On a commercial system, it is critical that service to a client is not interrupted. The Neptune Project’s ability to balance large workloads is critical to Teoma’s operations. Having a single piece of software, such as Neptune, makes cluster management much simpler.
“At Teoma, we have to process terabytes of data. We have a different variety of machines, but we want to be able to manage them together and have a complete storage system,” Yang said.
Hong Tang is another graduate student studying under Yang and is currently researching how to use a cluster to act as a dynamic storage system.
Working with the Private Sector
Beowulf clusters provided universities with a way to achieve super-computing power with a relatively small budget, but collaboration between the private sector and higher education is mutually beneficial.
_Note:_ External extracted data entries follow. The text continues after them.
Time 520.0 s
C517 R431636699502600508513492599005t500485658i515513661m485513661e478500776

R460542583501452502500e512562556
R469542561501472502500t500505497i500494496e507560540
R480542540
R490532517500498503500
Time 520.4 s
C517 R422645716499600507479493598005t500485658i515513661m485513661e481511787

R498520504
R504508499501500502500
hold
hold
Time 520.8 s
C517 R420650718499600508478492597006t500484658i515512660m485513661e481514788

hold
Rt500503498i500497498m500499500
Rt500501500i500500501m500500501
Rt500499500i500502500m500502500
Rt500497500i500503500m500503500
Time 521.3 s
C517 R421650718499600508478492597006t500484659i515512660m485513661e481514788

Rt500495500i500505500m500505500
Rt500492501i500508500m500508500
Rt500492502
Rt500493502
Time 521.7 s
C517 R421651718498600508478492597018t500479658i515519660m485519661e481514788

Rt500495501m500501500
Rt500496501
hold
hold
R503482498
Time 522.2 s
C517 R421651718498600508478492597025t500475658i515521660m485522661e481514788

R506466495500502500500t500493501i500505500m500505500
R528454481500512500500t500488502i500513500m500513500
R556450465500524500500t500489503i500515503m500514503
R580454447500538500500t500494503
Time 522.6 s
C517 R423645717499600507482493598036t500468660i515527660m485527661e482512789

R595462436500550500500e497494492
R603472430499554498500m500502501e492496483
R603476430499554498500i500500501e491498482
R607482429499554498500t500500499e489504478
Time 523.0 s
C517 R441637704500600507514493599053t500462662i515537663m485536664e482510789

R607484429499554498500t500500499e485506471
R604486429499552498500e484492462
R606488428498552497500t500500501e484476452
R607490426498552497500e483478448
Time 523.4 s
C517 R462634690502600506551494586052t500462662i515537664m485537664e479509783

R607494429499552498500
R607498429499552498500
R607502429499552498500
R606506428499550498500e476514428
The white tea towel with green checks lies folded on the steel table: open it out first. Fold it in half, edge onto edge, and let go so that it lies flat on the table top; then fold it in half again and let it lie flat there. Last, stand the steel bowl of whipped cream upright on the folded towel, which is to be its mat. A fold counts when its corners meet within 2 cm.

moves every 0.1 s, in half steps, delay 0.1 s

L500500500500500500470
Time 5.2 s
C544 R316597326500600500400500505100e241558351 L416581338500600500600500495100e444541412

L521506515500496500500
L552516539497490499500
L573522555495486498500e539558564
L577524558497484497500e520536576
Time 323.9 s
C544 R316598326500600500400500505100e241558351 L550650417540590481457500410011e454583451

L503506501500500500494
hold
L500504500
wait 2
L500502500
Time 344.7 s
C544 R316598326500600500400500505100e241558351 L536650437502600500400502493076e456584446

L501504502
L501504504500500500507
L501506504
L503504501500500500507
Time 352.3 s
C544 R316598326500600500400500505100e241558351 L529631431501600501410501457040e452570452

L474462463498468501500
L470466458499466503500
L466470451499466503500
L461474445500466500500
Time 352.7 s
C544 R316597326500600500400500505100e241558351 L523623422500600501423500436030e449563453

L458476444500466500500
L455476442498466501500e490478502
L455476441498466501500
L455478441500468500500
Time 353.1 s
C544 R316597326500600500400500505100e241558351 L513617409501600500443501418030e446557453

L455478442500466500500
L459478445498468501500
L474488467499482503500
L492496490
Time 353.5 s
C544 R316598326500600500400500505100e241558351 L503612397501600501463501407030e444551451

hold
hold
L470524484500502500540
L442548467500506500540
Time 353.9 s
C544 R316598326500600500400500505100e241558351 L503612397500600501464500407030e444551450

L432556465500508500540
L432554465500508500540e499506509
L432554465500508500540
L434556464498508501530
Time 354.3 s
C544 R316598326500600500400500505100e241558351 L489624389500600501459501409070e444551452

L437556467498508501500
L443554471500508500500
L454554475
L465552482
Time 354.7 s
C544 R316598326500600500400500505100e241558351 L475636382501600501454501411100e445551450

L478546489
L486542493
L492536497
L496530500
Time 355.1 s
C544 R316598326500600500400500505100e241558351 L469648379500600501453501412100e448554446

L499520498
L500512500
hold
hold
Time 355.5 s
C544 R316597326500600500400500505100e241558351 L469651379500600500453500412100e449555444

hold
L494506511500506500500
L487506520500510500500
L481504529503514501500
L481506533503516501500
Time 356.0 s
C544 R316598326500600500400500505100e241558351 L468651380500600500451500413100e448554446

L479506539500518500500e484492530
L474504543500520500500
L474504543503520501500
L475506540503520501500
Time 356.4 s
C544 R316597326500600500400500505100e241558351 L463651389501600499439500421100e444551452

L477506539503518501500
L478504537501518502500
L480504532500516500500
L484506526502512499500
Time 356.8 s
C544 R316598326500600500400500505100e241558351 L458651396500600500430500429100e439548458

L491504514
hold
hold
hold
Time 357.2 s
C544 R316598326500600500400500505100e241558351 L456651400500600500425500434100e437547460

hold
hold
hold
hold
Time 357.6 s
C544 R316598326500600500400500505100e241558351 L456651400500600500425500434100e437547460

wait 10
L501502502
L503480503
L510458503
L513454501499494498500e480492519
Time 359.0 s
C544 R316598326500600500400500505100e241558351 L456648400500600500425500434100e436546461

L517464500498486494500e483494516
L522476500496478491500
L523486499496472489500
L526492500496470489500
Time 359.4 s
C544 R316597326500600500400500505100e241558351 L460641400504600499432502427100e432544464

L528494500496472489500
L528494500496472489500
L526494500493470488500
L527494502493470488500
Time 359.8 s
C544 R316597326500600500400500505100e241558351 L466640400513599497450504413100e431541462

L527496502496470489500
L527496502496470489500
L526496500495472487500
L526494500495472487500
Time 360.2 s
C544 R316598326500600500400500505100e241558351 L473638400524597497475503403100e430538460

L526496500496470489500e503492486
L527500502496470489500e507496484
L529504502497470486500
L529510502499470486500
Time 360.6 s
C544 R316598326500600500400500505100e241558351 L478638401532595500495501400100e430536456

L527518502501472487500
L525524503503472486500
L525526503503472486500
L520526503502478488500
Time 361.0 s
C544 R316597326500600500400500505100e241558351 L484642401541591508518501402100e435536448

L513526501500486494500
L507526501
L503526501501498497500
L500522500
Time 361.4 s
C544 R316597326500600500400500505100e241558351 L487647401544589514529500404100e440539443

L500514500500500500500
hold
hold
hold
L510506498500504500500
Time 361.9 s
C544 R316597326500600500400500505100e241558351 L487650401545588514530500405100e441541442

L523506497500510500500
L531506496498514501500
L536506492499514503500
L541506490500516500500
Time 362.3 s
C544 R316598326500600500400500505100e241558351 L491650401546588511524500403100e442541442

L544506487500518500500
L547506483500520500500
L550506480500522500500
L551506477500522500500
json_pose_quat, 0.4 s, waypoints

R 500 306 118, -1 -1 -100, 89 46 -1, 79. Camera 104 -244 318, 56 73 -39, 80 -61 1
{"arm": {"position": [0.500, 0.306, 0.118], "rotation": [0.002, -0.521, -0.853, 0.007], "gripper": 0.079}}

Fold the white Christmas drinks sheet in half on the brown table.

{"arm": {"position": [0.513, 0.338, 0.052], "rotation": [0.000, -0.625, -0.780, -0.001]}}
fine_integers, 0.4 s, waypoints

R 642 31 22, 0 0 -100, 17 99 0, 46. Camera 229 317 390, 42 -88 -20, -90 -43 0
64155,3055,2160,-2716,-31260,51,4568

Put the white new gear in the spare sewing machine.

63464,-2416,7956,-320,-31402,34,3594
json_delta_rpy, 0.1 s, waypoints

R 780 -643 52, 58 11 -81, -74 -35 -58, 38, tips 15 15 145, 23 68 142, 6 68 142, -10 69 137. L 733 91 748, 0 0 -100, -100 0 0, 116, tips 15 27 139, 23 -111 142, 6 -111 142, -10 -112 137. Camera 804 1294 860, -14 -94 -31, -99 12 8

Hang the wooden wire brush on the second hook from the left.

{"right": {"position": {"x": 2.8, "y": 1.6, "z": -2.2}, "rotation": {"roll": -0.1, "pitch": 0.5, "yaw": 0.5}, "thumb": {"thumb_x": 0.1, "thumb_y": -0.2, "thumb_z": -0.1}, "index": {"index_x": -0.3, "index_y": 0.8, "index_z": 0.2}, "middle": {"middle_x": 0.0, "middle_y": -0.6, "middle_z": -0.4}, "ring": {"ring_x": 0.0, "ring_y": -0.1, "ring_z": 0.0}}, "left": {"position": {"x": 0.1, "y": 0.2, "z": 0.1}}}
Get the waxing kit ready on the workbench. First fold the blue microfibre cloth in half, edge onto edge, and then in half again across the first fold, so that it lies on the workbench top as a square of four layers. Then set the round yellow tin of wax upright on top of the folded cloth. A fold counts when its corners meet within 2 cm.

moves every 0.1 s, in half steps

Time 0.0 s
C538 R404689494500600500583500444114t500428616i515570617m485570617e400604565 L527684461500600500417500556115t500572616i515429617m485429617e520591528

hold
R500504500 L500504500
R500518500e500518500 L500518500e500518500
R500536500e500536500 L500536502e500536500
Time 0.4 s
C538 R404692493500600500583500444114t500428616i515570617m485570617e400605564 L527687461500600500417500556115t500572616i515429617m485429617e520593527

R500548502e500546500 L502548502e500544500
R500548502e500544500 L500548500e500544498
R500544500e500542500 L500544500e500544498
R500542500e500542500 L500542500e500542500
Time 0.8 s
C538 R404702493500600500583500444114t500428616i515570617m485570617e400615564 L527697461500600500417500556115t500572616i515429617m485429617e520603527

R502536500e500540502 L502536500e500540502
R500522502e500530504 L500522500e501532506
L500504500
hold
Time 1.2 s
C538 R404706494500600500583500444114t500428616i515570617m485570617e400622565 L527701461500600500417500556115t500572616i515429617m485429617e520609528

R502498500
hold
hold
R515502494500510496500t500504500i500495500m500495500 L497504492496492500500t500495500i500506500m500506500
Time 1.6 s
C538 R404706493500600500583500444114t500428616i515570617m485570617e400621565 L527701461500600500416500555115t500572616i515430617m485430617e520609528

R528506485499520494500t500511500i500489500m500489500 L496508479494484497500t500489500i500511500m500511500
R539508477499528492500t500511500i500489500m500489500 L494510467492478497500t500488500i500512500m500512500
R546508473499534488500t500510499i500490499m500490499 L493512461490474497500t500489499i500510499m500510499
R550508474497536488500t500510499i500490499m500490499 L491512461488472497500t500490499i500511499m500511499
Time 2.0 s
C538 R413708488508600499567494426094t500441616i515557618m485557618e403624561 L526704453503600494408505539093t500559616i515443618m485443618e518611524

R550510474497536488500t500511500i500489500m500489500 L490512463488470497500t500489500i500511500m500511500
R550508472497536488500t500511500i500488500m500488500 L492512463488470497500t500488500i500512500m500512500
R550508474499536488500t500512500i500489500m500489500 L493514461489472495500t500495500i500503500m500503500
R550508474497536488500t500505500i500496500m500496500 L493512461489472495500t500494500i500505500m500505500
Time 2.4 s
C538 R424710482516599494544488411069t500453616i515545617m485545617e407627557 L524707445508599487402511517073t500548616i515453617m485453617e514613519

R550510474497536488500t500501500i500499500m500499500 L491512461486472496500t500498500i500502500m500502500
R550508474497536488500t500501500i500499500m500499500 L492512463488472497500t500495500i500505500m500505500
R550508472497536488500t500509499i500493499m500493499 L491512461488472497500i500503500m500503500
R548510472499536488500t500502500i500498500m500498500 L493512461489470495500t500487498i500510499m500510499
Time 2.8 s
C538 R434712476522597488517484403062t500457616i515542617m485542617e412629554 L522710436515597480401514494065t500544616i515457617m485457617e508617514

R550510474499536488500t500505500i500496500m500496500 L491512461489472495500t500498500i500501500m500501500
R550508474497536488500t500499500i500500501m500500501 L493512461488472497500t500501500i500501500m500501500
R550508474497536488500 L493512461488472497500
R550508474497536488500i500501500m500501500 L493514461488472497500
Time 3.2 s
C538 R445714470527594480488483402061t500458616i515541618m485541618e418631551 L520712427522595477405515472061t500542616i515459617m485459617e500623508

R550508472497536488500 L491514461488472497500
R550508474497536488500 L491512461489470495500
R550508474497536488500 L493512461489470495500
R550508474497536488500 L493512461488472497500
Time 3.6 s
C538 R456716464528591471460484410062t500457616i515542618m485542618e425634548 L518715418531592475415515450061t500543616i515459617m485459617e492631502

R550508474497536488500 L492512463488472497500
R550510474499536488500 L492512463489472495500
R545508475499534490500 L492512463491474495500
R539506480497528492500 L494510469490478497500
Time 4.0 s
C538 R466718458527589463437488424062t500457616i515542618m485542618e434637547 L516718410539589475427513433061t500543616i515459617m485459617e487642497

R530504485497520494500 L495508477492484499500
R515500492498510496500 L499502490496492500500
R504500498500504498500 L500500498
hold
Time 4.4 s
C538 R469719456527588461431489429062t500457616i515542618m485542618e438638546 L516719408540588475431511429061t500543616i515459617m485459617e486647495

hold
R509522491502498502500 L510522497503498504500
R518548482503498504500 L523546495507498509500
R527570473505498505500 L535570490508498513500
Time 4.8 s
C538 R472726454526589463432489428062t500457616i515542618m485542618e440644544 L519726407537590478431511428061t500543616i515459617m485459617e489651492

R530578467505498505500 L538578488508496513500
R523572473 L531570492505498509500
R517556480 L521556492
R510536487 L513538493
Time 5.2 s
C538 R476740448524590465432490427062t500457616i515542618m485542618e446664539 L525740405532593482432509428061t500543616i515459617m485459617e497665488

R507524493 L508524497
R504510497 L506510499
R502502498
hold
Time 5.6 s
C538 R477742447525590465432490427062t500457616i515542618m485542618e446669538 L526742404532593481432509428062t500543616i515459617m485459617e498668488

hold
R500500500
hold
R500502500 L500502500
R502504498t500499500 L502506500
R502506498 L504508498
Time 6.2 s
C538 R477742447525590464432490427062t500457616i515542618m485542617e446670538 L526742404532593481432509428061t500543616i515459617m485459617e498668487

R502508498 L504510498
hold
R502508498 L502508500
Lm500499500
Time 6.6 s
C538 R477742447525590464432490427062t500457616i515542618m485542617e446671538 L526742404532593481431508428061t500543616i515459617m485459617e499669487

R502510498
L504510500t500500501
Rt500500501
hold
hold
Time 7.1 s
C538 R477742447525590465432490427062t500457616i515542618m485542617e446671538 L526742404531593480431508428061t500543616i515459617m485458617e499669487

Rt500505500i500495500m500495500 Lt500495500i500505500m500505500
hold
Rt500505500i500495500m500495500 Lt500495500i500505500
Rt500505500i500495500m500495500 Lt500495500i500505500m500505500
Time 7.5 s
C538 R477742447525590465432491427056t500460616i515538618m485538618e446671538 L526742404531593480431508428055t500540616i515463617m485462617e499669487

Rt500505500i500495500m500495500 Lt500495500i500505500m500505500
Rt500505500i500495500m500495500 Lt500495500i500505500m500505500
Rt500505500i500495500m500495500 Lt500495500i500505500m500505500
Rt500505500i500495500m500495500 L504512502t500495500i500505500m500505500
“At UCSB we have a small cluster, but we don’t have enough machines for this kind of research. That’s why it’s good to work with a company; they have the money and infrastructure available. You can do more large-scale research which you could not do in a university environment because of a limited budget,” Yang said.
Shen, Tang, and Chu all worked in the past for Teoma building cluster-based services.
“We collaborate with a commercial company [Teoma] to provide services to more than 7 million people every day. That kind of experience with real-world applications, from my point of view, is much better than experience with some toy-level application,” Shen said.
“Our goal is to provide leading technology to the industry and learn from the feedback, and that’s the way we make an impact,” Yang said.